Drag stopped, as did Keke and Punch.  They all looked at her.  “Yes?” Drag asked.

“Nobody handles my money but the people I handpick to handle it.  Understood?”

He nodded.  “Yes, ma’am.  It won’t happen again.”

“You personally bring it in from here on out,” Amelia continued.  She didn’t want to hear any of that won’t happen again shit.  “I’m not assigning any more money collectors to your sector at all.”

“Yes, ma’am.  And thank you,” Drag added, which wasn’t easy for him to say.

It wasn’t easy for Amelia to hear.  “Just do your job,” she ordered.

He nodded, and he and his lieutenants left.

Amelia opened her coat and tucked her gun back inside her pants in the small of her back.  She turned to Scotty.  “Clean up this mess,” she said.

“I got it,” Scotty replied.

“Pull all collectors.  That’s one of Bulldog’s rules that has outlived its usefulness.  From now on the sector chiefs will bring in all collections.  No more middle men.  The chiefs will be one hundred percent responsible.”

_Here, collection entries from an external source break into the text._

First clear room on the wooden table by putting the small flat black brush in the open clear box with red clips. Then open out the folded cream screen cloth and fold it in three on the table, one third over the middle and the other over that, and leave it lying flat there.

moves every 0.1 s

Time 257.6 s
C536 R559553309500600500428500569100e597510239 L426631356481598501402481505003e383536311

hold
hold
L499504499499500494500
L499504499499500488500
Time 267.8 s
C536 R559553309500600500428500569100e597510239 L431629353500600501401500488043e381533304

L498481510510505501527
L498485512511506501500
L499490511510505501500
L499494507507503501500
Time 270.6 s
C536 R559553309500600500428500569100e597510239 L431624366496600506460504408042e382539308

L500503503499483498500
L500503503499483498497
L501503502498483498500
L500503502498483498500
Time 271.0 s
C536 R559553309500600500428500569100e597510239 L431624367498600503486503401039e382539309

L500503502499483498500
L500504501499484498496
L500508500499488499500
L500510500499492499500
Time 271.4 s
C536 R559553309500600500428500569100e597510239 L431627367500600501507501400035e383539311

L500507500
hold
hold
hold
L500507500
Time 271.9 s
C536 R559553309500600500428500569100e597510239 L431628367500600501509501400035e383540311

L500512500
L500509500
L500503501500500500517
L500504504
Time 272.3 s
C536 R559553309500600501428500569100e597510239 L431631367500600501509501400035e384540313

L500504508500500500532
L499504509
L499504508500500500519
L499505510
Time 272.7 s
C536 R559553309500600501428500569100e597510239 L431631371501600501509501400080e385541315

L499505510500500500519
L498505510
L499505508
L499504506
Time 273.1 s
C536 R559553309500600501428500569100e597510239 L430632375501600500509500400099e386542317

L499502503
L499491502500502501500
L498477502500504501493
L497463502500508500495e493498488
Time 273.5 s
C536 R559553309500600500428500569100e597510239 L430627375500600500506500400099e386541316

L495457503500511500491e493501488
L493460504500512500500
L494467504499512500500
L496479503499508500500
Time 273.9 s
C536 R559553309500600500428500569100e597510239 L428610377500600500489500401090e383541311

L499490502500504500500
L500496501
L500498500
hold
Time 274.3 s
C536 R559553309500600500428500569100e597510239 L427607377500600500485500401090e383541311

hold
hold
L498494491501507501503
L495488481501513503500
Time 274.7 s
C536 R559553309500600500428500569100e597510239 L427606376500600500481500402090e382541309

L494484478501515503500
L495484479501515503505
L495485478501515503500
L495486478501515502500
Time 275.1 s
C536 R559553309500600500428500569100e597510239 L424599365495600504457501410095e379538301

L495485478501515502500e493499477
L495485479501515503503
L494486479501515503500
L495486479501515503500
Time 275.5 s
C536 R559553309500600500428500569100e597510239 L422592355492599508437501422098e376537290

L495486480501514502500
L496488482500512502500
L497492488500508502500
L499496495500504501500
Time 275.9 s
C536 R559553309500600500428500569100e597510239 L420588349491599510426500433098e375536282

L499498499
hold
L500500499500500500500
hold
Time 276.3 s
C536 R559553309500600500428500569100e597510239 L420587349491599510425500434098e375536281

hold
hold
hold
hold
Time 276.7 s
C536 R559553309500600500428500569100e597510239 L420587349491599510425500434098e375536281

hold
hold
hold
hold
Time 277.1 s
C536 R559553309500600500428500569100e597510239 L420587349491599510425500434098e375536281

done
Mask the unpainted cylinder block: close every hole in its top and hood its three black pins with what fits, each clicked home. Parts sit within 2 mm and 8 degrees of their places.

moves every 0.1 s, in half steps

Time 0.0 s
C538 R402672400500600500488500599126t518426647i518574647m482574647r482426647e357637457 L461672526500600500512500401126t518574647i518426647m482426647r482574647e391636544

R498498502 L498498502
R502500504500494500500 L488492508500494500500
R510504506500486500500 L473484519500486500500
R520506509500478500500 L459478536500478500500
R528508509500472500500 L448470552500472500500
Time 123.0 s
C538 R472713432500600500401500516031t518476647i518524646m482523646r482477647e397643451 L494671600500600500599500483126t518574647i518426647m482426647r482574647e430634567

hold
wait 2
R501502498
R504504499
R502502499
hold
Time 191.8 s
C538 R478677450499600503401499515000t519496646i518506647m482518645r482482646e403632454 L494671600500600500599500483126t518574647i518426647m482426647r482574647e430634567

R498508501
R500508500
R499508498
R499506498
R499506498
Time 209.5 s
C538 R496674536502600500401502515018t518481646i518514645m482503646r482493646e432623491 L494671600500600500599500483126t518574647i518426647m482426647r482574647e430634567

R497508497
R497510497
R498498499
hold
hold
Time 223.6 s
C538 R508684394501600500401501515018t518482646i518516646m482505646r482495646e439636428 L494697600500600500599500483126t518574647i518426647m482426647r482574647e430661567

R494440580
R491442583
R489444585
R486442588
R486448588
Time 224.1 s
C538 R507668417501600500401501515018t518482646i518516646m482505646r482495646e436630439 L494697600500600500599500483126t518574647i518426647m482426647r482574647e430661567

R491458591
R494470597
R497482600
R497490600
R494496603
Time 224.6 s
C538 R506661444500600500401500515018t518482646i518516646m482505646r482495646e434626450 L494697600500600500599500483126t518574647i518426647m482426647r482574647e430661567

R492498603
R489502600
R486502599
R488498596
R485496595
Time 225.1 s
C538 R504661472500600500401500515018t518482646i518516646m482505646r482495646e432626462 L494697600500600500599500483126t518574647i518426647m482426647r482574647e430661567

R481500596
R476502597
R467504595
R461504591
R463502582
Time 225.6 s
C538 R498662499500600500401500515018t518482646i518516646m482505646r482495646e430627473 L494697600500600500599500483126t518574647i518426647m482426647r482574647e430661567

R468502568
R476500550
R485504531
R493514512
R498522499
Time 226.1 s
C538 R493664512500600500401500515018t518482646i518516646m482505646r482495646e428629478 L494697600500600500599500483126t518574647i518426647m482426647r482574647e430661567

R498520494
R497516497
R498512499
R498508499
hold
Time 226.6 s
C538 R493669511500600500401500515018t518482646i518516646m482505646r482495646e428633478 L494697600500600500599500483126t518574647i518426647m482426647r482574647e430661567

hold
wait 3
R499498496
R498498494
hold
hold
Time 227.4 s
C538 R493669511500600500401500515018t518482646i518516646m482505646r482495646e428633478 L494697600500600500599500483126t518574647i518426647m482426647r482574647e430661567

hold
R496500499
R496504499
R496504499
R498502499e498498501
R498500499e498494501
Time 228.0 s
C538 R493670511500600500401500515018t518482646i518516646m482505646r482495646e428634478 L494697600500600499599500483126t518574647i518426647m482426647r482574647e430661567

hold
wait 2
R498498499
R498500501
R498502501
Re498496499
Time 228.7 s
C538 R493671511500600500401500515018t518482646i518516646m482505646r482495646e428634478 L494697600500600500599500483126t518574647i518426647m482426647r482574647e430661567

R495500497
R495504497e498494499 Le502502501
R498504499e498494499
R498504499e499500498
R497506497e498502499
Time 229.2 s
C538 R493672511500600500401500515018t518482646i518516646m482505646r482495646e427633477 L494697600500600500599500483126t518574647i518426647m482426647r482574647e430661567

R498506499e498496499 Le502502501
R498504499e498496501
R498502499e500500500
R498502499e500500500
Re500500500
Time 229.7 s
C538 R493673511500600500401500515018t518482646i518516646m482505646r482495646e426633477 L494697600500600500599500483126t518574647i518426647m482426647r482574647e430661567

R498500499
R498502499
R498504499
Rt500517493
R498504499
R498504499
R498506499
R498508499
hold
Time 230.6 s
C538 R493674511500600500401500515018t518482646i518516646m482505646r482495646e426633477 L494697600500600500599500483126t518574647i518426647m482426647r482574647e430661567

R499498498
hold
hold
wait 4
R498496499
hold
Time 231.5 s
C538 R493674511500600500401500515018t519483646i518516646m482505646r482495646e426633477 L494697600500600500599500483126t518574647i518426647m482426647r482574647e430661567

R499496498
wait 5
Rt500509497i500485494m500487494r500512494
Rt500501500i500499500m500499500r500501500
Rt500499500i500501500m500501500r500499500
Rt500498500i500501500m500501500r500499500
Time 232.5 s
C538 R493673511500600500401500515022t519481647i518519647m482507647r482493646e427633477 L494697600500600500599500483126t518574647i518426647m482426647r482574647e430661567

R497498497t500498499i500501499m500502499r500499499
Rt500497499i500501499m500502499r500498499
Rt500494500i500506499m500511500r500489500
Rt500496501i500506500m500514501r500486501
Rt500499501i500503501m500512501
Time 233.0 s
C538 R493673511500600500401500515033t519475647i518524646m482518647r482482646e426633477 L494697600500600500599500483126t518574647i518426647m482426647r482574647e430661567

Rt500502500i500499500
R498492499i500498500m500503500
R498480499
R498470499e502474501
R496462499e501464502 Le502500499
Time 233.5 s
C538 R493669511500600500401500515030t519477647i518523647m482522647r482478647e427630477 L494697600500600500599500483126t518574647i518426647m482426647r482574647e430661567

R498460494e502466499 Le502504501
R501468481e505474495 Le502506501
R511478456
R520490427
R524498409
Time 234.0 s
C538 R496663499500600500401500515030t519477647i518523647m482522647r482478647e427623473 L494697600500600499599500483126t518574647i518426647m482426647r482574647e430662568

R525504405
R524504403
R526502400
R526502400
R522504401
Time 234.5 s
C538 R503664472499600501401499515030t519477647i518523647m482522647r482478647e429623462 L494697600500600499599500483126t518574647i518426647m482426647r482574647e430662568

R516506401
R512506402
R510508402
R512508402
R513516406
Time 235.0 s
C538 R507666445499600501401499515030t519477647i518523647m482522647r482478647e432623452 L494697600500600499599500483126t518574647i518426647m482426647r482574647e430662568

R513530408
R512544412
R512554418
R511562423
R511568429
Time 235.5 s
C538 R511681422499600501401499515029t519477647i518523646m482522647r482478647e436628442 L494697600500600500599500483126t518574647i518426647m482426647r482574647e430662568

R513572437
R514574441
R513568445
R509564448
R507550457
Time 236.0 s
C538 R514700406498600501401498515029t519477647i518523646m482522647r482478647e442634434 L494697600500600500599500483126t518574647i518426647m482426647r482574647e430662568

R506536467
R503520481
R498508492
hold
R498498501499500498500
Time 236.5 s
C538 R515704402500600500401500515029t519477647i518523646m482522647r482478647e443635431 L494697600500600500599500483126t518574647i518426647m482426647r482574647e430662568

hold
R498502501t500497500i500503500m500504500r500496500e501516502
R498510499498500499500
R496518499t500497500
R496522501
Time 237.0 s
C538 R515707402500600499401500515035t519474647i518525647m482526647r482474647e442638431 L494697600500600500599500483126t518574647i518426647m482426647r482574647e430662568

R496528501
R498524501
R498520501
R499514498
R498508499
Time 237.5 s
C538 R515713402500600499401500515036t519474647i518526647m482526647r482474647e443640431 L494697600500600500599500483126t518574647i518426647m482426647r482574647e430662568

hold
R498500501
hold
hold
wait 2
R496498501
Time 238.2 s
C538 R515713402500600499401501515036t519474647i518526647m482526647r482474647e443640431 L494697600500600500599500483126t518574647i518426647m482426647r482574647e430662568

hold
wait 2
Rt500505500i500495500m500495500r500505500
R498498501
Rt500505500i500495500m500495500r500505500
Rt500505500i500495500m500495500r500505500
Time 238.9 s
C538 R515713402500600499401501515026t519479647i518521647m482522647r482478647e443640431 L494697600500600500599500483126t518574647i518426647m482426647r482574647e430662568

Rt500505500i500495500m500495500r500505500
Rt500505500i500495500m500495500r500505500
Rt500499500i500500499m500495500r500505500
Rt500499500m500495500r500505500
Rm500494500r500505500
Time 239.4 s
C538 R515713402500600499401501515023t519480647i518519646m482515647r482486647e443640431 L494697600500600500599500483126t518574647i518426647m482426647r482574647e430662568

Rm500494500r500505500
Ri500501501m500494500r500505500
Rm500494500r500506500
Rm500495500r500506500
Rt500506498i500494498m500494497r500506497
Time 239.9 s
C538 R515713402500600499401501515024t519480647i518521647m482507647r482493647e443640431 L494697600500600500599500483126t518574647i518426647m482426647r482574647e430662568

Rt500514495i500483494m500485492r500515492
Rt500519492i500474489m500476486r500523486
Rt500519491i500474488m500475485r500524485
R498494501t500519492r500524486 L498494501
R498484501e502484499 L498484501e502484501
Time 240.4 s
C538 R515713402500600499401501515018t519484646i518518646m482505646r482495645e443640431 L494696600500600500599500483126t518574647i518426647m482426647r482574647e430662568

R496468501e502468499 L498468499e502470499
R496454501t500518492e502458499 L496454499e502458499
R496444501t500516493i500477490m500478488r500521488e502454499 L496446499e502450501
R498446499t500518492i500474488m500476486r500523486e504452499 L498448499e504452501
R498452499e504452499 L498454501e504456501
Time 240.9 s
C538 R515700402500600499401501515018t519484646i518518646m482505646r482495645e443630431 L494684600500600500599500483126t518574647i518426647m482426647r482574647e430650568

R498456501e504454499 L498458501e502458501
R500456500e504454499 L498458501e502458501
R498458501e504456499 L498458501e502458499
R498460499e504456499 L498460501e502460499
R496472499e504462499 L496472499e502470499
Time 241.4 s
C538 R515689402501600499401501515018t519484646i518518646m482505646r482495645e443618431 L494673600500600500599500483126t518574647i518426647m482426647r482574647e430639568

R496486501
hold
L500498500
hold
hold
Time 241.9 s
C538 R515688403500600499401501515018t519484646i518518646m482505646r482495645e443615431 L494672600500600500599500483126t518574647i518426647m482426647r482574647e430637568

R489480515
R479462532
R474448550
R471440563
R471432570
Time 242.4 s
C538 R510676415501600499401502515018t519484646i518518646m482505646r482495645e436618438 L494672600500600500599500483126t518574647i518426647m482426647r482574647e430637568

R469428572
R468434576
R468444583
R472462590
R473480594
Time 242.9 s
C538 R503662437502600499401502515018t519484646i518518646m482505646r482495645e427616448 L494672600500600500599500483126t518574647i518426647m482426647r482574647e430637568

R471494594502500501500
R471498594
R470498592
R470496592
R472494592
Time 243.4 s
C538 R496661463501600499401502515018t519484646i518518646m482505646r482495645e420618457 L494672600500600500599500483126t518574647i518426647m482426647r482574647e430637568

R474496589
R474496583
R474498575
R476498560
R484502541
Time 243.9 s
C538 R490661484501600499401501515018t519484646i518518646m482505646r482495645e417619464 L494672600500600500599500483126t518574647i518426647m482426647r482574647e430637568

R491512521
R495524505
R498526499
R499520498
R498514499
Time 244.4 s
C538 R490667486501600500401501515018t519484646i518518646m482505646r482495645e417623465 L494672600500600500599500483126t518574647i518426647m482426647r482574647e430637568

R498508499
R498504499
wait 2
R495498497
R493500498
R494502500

“I’ll get right on it,” Scotty said.

“And no tossing money on piles anymore,” Amelia added.  “I want each sector to have their own stall and counter.  I want the money from each sector counted individually, not collectively.”

“Yes, ma’am.”

Then Amelia exhaled.  “Get a crew over to Culvy’s place.  Get my money.  But you go too, just in case anybody else gets sticky fingers.  Those stealing Amelia’s money days are over.”

Scotty smiled.  “Yes, ma’am,” he said.

Then she looked at the two collectors who had been in her employ.  She should have felt for them.  She knew, despite what they had done, she should have felt empathy for their plight.  But she’d lived a hard life, an abusive, bitter life, and she didn’t know what empathy felt like.  When she needed it, nobody gave any to her.  Nobody felt bad about her plight.  Why was she supposed to feel bad about theirs?  How was she supposed to feel it?

“Clean up the mess,” she said again, and left.